We here present a family where three individuals in three generations had varying degrees of goiter, tachycardia, fatigue, hyperactivity, and learning disability. Serum T3 and free T4 were elevated, whereas TSH was normal or slightly increased. The clinical findings in combination with the hormone values led to several supplementary investigations and therapies being carried out, but they had no beneficial influence on the patients' symptoms.
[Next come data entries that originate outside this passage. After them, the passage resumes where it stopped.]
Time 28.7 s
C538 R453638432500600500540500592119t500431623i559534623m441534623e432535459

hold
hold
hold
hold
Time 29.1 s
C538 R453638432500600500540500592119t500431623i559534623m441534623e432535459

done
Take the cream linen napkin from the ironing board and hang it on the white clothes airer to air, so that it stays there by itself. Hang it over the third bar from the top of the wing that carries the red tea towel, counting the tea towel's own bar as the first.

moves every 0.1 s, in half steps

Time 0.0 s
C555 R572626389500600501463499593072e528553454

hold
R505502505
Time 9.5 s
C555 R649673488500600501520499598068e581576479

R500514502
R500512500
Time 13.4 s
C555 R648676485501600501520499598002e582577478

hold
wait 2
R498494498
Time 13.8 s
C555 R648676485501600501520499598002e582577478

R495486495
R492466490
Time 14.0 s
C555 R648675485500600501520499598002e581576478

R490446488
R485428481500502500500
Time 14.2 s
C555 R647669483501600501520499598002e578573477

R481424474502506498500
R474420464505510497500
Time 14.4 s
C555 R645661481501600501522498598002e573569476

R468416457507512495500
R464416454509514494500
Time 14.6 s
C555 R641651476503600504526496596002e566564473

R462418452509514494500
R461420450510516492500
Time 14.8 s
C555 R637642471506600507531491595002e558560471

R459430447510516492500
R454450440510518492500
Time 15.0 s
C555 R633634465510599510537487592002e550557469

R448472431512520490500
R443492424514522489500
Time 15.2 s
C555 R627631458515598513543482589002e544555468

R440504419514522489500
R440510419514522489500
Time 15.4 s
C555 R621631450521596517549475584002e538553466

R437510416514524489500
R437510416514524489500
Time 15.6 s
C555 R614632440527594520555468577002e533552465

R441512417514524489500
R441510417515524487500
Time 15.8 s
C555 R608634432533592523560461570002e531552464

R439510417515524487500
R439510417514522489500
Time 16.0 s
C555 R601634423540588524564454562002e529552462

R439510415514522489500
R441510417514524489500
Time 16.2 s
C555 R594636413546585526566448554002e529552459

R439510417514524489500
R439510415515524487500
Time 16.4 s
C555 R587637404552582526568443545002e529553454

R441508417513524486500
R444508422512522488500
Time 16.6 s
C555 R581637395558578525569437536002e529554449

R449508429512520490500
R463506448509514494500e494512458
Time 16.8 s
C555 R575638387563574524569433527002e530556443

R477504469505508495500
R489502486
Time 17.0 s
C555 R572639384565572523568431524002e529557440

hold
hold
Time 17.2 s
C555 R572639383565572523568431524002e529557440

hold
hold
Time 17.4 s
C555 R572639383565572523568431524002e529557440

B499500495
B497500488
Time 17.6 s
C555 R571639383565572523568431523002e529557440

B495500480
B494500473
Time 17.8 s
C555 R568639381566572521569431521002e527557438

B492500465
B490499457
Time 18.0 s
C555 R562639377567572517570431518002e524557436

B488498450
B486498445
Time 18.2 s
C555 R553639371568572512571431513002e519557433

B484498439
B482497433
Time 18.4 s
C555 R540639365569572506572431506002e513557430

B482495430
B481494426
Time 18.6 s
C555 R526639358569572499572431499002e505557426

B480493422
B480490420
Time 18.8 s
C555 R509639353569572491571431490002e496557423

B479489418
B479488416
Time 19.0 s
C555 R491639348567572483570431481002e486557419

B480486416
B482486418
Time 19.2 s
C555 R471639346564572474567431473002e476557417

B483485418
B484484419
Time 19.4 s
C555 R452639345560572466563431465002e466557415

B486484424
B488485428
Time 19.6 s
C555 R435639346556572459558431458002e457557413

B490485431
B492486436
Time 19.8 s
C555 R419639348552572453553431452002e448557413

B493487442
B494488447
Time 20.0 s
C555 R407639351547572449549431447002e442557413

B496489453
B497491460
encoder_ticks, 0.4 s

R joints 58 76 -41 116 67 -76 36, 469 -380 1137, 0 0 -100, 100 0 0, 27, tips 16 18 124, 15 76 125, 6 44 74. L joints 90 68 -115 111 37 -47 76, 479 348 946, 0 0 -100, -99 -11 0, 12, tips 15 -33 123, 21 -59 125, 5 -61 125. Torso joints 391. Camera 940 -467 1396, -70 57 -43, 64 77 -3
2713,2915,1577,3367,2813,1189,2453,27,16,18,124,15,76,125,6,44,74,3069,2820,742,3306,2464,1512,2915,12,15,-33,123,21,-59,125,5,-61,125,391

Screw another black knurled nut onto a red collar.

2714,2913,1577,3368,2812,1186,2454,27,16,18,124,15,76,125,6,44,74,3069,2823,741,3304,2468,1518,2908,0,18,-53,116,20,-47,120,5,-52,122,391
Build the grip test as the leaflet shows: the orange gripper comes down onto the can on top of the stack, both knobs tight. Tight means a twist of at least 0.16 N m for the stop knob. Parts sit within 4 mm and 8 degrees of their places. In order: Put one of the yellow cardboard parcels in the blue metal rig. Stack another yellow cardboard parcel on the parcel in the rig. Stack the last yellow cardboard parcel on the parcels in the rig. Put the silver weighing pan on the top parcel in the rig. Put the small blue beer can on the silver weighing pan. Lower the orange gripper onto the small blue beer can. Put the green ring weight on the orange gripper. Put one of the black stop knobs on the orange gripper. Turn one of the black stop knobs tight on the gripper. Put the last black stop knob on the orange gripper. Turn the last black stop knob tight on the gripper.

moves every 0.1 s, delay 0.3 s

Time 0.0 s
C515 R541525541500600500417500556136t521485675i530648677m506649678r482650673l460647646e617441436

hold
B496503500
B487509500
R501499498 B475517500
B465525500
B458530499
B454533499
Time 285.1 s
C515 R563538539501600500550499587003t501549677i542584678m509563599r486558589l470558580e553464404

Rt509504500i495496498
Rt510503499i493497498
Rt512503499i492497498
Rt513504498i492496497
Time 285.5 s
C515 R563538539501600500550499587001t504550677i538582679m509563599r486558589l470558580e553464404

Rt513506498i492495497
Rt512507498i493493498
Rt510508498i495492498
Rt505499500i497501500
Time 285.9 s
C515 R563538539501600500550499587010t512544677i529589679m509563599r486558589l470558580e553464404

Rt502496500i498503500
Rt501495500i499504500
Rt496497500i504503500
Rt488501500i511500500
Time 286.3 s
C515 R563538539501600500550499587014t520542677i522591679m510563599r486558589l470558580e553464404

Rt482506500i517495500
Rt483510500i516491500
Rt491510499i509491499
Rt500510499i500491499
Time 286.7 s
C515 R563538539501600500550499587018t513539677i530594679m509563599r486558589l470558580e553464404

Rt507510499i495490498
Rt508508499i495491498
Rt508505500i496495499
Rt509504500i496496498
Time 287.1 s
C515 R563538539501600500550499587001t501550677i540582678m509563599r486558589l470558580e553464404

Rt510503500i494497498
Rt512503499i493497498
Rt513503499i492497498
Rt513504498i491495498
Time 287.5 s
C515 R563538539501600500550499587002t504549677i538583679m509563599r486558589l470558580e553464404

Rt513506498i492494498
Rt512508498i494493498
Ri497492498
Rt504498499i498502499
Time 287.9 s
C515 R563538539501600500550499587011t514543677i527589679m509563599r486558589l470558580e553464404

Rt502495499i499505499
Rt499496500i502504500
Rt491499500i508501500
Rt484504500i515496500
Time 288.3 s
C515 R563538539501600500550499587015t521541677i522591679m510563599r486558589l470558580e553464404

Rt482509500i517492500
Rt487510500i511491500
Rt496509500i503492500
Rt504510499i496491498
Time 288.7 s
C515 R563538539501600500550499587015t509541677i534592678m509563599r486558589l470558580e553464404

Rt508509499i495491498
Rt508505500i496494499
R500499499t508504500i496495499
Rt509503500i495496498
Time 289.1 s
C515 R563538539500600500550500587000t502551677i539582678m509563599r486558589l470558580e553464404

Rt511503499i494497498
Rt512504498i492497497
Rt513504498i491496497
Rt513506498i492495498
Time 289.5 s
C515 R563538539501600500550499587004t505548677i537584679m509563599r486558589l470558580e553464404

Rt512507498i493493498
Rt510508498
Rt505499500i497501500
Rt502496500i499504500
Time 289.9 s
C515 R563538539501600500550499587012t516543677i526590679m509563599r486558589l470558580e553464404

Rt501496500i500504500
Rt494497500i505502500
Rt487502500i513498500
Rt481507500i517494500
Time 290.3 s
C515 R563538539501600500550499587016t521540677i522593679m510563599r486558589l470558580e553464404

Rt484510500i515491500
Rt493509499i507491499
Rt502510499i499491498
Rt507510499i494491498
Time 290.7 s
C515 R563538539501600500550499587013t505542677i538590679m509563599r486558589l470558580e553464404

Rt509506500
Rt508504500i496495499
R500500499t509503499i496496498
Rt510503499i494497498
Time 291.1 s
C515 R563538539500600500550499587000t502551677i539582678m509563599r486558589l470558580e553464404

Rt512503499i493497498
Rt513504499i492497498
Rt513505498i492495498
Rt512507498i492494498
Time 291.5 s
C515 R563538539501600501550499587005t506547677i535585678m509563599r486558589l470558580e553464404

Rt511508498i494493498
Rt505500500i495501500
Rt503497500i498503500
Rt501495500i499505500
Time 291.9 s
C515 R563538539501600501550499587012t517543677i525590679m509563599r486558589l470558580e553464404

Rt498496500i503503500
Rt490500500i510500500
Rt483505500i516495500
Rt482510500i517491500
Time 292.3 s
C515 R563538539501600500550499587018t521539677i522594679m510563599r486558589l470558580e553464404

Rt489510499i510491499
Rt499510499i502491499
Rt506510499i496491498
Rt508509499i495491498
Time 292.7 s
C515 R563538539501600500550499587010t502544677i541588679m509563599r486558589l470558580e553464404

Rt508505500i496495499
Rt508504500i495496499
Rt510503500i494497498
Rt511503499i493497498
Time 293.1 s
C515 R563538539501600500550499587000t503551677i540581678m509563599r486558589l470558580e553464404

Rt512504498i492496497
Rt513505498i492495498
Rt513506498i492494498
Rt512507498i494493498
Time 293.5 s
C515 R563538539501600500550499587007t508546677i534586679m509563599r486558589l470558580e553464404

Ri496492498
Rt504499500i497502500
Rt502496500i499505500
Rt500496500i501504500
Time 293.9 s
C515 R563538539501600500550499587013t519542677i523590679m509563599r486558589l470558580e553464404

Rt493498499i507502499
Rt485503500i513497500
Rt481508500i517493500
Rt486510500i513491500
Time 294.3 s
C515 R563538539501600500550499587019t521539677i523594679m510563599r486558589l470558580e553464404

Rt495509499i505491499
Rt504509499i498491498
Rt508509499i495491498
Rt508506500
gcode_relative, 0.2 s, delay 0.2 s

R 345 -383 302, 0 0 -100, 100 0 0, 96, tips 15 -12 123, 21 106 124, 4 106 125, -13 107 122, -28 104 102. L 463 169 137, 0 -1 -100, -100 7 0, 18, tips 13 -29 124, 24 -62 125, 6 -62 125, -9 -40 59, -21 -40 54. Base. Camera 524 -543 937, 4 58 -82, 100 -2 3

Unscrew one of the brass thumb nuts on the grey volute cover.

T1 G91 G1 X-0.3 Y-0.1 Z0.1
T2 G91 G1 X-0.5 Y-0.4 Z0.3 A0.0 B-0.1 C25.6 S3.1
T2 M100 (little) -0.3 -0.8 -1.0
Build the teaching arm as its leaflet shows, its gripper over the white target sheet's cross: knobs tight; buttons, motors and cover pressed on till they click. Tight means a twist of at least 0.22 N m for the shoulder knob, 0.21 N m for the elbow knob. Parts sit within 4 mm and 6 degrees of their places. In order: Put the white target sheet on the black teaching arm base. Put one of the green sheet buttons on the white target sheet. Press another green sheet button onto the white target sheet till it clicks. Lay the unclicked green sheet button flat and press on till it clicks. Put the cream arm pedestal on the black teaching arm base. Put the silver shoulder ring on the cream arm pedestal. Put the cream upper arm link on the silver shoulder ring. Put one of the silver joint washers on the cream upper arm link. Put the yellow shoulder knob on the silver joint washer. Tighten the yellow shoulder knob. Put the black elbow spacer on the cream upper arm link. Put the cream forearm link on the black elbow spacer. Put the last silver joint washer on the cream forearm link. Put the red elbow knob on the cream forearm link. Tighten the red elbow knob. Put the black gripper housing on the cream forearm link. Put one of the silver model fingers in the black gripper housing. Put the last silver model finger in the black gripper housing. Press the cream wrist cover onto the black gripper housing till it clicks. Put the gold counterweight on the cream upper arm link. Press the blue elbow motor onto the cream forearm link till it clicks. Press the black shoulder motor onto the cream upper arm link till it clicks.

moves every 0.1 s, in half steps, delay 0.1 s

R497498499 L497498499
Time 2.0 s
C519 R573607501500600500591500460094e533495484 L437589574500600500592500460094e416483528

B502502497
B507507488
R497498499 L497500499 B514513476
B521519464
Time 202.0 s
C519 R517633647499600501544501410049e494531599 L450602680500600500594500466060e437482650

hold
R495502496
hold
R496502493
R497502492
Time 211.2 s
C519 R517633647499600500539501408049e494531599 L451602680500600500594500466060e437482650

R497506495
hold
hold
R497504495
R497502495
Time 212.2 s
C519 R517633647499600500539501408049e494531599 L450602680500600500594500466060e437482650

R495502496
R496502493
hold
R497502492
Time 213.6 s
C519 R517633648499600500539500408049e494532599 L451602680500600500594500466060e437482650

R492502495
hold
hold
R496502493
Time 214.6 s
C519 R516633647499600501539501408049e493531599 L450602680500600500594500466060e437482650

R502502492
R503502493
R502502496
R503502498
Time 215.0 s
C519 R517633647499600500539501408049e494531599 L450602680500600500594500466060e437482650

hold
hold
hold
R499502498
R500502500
The commonest form of thyroid hormone resistance (RTH) is an autosomal dominantly inherited disorder with varying degrees of hypo- and hyperthyroidism, including the hormonal changes described above. Several mutations, particularly in exons 9 and 10 of the thyroid hormone receptor beta gene, have been described and shown to be responsible for RTH. Exons 7, 8, 9, and 10 in the thyroid hormone receptor beta gene were amplified by polymerase chain reaction and analyzed by DNA sequencing. A heterozygous point mutation in nucleotide 1244 in exon 9 was demonstrated in the two patients with RTH that were available for the study. The guanidine to thymidine point mutation changed the codon for arginine in position 320 in the receptor protein to leucine. This mutation has previously been shown to decrease receptor affinity for T3; it has been demonstrated in some patients with RTH, and it is probably the cause of RTH in the family described in this study.